Readers React: Morally bankrupt, mathematically wrong on inmate firefighters

To the editor: Set aside the ethical lapses made by those bemoaning the loss of nearly unpaid labor that is a consequence of the prison reform brought about by Proposition 47 and consider their mathematical lapses instead. (“Prop. 47 leaves future of California inmate fire crews uncertain,” Nov. 12)

State officials claim a savings of $80 million annually, realized by the conscription of 4,000 prisoners who apparently deserve to be paid only a tiny fraction of the roughly $20,000 average seasonal firefighting salary that is earned by their free colleagues.

This calculation does not, however, take into account the $47,000 paid annually by the state to incarcerate each of these same inmate firefighters, who are considered so low risk that they may be trusted to wield deadly weapons in the chaos of a blazing forest.

While it is disappointing that the moral calculus of these officials favors the ill-gotten gains of nearly free labor, the inability to recognize that inmate fire crews are more costly than paid labor exposes a stunning lack of arithmetic skills.


Jonathan May, Culver City


To the editor: As evidenced by the passage of Proposition 47, the people are still way ahead of the politicians on drug policy.
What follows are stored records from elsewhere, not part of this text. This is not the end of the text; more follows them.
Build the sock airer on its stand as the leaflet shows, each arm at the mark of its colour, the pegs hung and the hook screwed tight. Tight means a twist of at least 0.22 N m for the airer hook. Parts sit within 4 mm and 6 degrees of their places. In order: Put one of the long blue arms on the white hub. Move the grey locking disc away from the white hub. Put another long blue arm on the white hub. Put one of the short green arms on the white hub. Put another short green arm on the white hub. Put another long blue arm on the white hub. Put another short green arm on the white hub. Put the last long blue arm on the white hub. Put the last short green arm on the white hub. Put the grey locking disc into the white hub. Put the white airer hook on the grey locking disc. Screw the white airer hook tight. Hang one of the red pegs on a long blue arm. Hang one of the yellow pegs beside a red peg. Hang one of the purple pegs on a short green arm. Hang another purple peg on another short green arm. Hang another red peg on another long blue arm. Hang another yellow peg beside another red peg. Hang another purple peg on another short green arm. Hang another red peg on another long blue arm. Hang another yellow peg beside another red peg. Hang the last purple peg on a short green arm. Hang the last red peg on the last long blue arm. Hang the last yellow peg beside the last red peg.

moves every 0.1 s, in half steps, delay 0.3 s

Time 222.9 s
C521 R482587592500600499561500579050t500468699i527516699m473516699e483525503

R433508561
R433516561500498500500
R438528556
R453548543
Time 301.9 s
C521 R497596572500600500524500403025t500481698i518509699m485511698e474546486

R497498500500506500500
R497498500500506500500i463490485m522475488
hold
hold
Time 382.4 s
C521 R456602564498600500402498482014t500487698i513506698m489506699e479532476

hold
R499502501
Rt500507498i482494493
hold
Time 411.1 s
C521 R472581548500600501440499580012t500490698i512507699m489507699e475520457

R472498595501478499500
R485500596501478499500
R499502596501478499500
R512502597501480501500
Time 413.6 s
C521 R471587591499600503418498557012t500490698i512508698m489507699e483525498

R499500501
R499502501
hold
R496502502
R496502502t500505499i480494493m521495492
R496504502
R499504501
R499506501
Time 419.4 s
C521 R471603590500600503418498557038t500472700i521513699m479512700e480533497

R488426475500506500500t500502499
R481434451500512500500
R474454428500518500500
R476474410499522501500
The punitive drug war is not the promoter of family values that some would have us believe. Children of inmates are at risk of educational failure, joblessness, addiction and delinquency.


Incarcerating nonviolent drug offenders alongside hardened criminals is the equivalent of providing them with a taxpayer-funded education in criminal behavior. Prisons transmit violent habits to nonviolent drug offenders who are eventually released with dismal job prospects because of criminal records.

Turning drug users into unemployable ex-cons is a senseless waste of tax dollars. It’s time to declare peace in the failed drug war and begin treating all substance abuse, legal or otherwise, as the public health problem it is.

Robert Sharpe, Washington

The writer is a policy analyst at Common Sense for Drug Policy.